A man holding grains of single superphosphate fertilizer scooped out of a bag
As it happens, the end of civil war for much of the Syrian Arab Republic has meant the return of agriculture and the rebuilding of its industrial support facilities, including the country’s only chemical fertilizer production facility, located in Homs, the Russian government-supported rebuilding of which finished in December 2019. Restarting of the factory means the country’s substantial phosphate reserves can once again be used to produce its own chemical fertilizers and even export them abroad.
“Syria’s procurement of this chemical, even through black-market channels, is not indicative of a nefarious purpose,” Greg Koblentz, an associate professor and biodefense expert at George Mason University’s Schar School of Policy and Government, told the Washington Post.
However, he added that the allegations seemed more credible in the case of Syria because of past claims against it by Western intelligence agencies and Western-backed nongovernmental organizations inside Syria.

Western Intel: Never Right on WMDs

US and Israeli intelligence has been notoriously unreliable, especially when it comes to alleged weapons programs. The famous case of Iraqi leader Saddam Hussein’s nonexistent weapons of mass destruction, claims of the imminent use of which underpinned the 2003 invasion of Iraq and overthrow of Hussein by the US and UK, hangs in memory. So do Israel’s regular claims ever since the Joint Comprehensive Plan of Action (JCPOA) was agreed to in 2015 that Iran was secretly violating its terms and building a nuclear weapon that would be ready in just a few months’ time.
In both cases, the intelligence was proven wrong. In Syria as well, the US and Israel have accused Assad’s government of chemical weapons attacks against rebel forces numerous times since the civil war began in 2011, despite proof the incident were manufactured by the White Helmets, a group created in conjunction with the US and UK and presented in Western media as humanitarian angels of mercy, but who in reality cooperate closely with al-Qaeda* and its related radical Islamist groups in carrying out atrocities against religious and ethnic minorities in Syria.
A chemical protection suit
In order to avoid a threatened US assault in 2013, Assad agreed to turn over his entire stock of chemical weapons for destruction, some 1,300 tons of binary sarin and VX nerve agents, which the US and Organization for the Prohibition of Chemical Weapons (OPCW) verified were incinerated on a special disposal ship.
Assad signed the Convention on the Prohibition of the Development, Production, Stockpiling and Use of Chemical Weapons and on their Destruction, also known as the Chemical Weapons Convention (CW), in October 2013. The OPCW was created to oversee compliance with the treaty.

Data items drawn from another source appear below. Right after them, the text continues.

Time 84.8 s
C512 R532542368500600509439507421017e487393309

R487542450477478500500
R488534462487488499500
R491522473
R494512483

The US, it should be noted, only destroyed its own substantial stocks of VX and sarin weapons in 2009 and 2020, respectively. Its stores of mustard gas were only destroyed this past September, and Kentucky’s Blue Grass Chemical Agent-Destruction Pilot Plant noted in October that just one-third of its chemical weapons stocks have been eliminated. In other words, Syria is more compliant with the CWC than the US is.

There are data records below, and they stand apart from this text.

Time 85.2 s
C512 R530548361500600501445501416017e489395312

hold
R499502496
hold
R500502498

However, Western media continued to cite White Helmet reports that chlorine gas, which is easier to produce than nerve agents, was being used by the Syrian Arab Army against Syrian rebels, even though neither small-scale use of chemical weapons nor violating the US-UK-France “red line” by using chemical weapons make any strategic sense, especially as the tide of war turned in Damascus’ favor.
After one incident in 2018 in which the White Helmets claimed chlorine was used to attack rebels in Douma, killing between 40 and 50 people, the OPCW investigated, but its report concealed evidence that undermined the claims, and a whistleblower who revealed the concealment was maligned by its director general, Fernando Aris, who prepared the report.